There is another optimizaton we can make. Assume we have a bunch of sequences which we want to train on. The maximum sequence length might be a number N. It would be very unlikely that all sequences have exactly this length. In fact we expect most of them to be shorter. This leads to the concept of packing where we might pack multiple sequence into one row. For that to work we need to ensure that the sequences don’t interact. I.e. the different sequences should only pay attention to themselves.
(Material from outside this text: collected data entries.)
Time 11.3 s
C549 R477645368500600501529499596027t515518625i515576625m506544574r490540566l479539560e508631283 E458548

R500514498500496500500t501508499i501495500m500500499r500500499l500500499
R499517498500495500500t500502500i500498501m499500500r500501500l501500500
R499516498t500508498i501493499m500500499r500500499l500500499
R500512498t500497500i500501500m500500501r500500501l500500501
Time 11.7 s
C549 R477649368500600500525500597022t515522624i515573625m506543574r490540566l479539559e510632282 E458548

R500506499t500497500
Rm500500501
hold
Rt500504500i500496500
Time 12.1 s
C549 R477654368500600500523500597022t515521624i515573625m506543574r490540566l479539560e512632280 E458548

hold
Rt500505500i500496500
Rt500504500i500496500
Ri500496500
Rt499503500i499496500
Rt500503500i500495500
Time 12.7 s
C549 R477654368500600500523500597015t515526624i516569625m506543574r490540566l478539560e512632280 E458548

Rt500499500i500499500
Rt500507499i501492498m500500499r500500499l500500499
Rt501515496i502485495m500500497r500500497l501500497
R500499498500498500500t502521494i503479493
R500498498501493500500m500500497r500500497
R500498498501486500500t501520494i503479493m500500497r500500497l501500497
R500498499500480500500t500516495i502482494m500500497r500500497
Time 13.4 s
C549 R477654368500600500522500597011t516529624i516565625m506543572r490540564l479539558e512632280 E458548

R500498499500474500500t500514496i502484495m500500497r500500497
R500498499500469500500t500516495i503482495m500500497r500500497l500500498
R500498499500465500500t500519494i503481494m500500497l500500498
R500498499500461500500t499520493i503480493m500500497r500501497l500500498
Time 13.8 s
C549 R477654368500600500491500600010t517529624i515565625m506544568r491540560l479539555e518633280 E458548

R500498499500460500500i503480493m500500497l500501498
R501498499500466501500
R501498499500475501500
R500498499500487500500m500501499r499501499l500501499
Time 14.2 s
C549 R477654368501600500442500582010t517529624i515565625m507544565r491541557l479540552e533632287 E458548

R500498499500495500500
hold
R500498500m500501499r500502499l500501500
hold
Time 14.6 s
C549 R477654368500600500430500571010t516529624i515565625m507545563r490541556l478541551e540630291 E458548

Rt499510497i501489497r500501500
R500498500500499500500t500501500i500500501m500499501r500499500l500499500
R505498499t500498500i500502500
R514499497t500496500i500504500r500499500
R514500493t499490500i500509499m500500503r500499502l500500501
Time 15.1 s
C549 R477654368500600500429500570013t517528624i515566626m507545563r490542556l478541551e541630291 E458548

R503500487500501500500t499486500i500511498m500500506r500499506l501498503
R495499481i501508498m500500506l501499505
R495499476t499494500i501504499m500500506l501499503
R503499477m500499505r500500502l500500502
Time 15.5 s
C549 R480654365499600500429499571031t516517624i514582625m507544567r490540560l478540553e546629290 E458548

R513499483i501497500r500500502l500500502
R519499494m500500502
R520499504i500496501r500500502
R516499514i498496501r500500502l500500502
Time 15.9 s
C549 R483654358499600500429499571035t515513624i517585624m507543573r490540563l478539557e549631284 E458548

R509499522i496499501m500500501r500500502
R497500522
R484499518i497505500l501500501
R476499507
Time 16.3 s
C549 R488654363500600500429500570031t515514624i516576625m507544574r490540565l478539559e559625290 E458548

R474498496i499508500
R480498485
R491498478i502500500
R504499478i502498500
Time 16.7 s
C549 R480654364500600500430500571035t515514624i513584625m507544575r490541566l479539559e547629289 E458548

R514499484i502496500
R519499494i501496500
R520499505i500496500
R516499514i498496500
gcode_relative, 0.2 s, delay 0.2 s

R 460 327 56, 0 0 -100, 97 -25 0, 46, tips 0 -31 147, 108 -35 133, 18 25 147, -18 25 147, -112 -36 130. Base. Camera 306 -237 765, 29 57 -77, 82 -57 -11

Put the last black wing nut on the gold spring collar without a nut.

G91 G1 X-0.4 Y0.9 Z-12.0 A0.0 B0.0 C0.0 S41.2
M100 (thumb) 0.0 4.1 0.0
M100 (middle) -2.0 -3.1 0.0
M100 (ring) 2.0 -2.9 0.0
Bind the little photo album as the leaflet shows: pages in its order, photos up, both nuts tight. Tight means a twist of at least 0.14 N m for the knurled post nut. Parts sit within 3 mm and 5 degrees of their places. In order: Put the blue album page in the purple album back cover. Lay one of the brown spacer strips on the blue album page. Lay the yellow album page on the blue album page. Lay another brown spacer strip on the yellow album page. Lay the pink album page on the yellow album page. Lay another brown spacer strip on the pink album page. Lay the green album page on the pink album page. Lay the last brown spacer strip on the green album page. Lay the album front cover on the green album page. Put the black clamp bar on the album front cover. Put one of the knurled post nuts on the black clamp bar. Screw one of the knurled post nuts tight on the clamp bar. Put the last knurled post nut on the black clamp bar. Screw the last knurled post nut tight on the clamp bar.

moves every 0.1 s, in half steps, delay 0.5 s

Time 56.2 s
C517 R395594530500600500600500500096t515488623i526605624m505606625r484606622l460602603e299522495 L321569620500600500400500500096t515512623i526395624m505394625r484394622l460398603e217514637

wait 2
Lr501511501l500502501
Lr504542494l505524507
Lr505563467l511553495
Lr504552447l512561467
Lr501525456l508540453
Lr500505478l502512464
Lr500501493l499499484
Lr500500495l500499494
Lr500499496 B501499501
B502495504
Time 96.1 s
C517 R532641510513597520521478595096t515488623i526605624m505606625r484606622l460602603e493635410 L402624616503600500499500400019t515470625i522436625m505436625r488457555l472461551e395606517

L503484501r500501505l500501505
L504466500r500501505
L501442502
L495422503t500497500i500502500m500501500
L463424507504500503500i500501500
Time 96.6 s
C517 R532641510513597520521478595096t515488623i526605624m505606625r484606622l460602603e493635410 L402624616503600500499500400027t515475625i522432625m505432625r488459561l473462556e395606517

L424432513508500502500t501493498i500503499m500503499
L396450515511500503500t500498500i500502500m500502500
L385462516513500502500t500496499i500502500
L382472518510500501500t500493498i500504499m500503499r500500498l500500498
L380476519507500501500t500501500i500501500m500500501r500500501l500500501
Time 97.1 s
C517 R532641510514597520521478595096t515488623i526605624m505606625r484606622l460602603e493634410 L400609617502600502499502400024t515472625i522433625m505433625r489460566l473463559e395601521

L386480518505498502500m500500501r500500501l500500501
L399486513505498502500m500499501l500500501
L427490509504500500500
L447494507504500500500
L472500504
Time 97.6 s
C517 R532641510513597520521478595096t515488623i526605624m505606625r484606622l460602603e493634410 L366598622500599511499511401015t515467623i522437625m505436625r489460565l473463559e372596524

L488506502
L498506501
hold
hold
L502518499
Let’s visualize that for the example that we have a sequence length of 8. The first 4 tokens are an own sequence, the next three are an own sequence and the last token is an own sequence:

Packing Mask The red fields mean “masking out”.

We can accomplish this in JAX as follows:

import jax
from jax.experimental.pallas.ops import attention as pallas_attention
from timing_util import simple_timeit

BATCH = 128
HEADS = 4
SEQUENCE = 1024
HEAD_DIM = 128

Q = jax.random.normal( jax.random.key(0), (BATCH, SEQUENCE, HEADS, HEAD_DIM))
K = jax.random.normal( jax.random.key(1), (BATCH, SEQUENCE, HEADS, HEAD_DIM))
V = jax.random.normal( jax.random.key(2), (BATCH, SEQUENCE, HEADS, HEAD_DIM))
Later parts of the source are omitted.